Friday, May 29, 2009

BANKS & STRESS TESTS

May 18 -- While the scale isn't quite as big, an interesting stat/report came out this morning. The stress tests were limited to the top 19 banks in size (needing about $75 billion in additional cap). If the test were applied to the next 200 biggest banks, 38% of them would face capital shortfalls. The report indicates that that amounts to a need for an additional $16 billion in capital. Now just like with the stress tests, that number may be too low because of inadequate assumptions. And while that numbers isn't likely to "break the bank" or banking system, it does continue to underline how widespread the ripple effect of the situation is. Nearly 40% of the top 200 banks don't have enough capital. Whether this recession "recovers" anytime soon or not is one thing, but even if it does, it's becoming abundantly clear that what we "recover" to will be far from strong growth known in days past and more like a sludging growth that might still feel like a recession.

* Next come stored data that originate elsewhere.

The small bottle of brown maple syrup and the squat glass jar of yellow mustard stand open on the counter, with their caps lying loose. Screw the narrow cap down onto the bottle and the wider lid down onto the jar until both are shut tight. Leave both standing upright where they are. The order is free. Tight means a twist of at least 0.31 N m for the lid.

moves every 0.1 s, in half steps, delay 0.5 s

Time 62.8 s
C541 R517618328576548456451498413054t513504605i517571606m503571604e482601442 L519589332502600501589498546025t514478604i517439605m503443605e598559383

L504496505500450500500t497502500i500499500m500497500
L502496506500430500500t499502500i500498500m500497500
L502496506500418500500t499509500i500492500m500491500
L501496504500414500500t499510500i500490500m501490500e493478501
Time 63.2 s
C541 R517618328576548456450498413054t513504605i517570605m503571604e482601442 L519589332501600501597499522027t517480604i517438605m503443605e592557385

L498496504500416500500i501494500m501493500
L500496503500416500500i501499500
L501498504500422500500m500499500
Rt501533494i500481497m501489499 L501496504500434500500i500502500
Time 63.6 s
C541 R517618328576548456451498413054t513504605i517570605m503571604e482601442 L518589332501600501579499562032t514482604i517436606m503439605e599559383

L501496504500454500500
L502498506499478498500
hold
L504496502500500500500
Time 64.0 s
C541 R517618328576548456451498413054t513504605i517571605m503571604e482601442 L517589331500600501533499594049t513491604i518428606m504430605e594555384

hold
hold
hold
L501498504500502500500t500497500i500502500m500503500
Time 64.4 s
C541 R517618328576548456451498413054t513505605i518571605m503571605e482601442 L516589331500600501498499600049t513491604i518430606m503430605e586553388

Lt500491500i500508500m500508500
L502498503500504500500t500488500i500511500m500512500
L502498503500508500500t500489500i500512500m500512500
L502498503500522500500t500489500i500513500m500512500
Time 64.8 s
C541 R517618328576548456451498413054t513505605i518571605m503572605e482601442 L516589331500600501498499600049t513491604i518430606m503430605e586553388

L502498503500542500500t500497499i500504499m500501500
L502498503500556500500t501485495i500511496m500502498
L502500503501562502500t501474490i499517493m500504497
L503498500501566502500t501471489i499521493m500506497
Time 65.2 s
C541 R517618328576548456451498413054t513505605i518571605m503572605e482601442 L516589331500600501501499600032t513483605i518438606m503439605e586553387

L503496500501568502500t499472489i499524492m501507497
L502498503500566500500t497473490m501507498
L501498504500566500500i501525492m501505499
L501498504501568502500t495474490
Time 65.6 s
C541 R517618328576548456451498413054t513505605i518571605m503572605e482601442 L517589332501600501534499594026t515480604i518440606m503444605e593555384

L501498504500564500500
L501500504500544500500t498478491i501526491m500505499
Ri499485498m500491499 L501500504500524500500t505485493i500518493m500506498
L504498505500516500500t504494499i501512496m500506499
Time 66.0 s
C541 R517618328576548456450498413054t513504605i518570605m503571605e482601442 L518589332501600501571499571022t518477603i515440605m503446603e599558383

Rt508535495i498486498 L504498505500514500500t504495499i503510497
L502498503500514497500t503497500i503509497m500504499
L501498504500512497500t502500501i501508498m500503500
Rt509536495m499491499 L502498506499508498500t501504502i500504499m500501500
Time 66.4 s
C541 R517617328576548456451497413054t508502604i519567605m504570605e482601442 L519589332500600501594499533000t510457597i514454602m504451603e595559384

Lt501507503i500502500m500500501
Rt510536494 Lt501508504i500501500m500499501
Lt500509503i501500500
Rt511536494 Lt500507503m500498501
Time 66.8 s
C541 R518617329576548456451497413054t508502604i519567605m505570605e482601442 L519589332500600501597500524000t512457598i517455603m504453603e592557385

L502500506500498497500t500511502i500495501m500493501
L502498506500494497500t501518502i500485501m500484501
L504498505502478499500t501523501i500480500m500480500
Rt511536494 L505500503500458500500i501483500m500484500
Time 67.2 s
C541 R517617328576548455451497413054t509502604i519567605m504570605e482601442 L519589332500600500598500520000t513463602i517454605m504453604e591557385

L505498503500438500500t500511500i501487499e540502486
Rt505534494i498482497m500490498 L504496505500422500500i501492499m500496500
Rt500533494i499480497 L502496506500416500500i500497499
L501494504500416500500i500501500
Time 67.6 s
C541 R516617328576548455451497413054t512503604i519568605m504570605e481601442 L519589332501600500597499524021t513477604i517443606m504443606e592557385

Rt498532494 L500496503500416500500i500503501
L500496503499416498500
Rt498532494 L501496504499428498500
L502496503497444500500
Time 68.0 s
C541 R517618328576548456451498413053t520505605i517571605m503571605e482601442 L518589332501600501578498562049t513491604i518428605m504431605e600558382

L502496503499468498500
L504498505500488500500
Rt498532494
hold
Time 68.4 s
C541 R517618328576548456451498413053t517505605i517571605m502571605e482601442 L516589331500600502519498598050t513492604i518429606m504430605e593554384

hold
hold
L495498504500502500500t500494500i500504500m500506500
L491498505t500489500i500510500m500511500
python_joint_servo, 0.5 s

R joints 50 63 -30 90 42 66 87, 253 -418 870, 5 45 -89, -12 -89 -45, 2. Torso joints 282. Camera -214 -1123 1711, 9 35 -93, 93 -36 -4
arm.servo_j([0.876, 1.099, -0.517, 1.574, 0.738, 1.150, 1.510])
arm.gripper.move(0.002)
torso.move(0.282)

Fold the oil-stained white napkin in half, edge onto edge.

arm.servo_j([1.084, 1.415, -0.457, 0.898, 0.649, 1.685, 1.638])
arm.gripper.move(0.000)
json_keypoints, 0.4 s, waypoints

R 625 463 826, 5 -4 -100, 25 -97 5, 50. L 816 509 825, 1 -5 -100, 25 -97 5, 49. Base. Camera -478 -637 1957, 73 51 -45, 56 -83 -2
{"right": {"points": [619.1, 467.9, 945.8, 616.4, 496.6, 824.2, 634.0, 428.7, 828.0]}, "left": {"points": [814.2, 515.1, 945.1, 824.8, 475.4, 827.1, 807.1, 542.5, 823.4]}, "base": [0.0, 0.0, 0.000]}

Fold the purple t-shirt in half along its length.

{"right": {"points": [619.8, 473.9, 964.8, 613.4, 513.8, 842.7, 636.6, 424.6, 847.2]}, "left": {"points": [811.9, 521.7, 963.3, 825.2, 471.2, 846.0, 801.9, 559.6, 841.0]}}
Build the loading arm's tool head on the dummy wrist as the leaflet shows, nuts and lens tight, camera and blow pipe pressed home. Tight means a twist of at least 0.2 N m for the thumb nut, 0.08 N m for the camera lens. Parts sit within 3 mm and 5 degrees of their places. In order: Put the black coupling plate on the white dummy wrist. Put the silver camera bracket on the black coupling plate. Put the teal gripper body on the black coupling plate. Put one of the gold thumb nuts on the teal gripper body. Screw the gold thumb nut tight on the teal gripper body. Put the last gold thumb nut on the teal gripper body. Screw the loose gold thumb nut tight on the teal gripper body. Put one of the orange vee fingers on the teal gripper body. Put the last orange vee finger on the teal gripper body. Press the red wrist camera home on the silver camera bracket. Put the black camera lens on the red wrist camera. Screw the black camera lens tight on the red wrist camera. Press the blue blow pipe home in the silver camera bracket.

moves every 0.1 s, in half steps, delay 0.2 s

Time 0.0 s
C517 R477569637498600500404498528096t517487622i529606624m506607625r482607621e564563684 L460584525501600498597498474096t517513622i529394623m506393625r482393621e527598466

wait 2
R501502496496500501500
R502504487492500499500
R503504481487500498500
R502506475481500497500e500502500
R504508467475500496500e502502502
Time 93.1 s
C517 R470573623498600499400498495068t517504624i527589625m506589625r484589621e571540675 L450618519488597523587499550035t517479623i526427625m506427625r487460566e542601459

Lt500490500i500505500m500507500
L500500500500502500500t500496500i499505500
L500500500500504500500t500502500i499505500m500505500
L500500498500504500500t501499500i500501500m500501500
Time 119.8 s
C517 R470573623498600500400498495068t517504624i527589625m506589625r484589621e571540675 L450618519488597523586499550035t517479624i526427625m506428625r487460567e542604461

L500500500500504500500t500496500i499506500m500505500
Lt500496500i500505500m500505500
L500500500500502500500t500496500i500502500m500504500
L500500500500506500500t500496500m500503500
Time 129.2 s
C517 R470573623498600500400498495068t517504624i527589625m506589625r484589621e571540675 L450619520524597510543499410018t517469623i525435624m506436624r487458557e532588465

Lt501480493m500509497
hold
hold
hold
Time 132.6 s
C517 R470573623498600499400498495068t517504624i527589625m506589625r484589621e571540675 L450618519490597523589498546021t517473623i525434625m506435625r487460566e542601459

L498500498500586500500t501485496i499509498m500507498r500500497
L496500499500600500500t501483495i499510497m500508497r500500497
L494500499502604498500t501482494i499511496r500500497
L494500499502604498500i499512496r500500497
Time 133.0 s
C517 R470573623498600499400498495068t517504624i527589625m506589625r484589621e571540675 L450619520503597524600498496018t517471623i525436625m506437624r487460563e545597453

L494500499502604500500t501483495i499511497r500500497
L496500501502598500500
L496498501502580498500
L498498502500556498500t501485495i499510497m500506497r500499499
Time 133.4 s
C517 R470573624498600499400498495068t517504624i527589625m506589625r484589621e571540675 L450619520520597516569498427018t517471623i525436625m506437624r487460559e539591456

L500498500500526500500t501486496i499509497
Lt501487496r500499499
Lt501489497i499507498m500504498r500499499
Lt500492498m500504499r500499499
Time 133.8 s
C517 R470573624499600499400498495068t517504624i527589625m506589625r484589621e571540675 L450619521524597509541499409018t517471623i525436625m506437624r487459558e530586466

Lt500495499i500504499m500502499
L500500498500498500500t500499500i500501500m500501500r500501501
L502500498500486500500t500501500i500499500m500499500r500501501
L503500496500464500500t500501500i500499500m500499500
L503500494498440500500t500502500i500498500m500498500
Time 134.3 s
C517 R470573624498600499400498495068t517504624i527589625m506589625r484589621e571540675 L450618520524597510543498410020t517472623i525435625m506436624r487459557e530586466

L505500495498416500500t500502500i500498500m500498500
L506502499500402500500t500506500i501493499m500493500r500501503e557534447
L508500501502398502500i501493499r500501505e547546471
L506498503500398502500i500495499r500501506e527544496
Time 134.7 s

May 4 -- Good news is banks are staying alive, for now. There are questions about the assumptions of the stress tests but we'll just have to wait and see how bad credit losses prove to be. So the bottom (conservative) line here is don't play the banks. And if you do, go purely best of breed. I'm talking Goldman and JP Morgan here. There might be more rewards elsewhere but more risks too, especially with questionable accounting practices, unforeseeable and unknown future credit losses, and the TARP hands of the government involved in daily affairs. I do disagree with folks that say we now have weak banks and strong banks. I think that there will always be investors and they look for banks that have risk without serious risk of failing. I dont think the government will let these guys fail. they might take'em and reorganize or recapitalize them but not totally fail. so basically, investors see these banks not as weak, but as plays for quick money and trades....which is exactly why I don't think they fit for someone's investment portfolio given I view investments as a long-term (3-5-10 yr) horizon.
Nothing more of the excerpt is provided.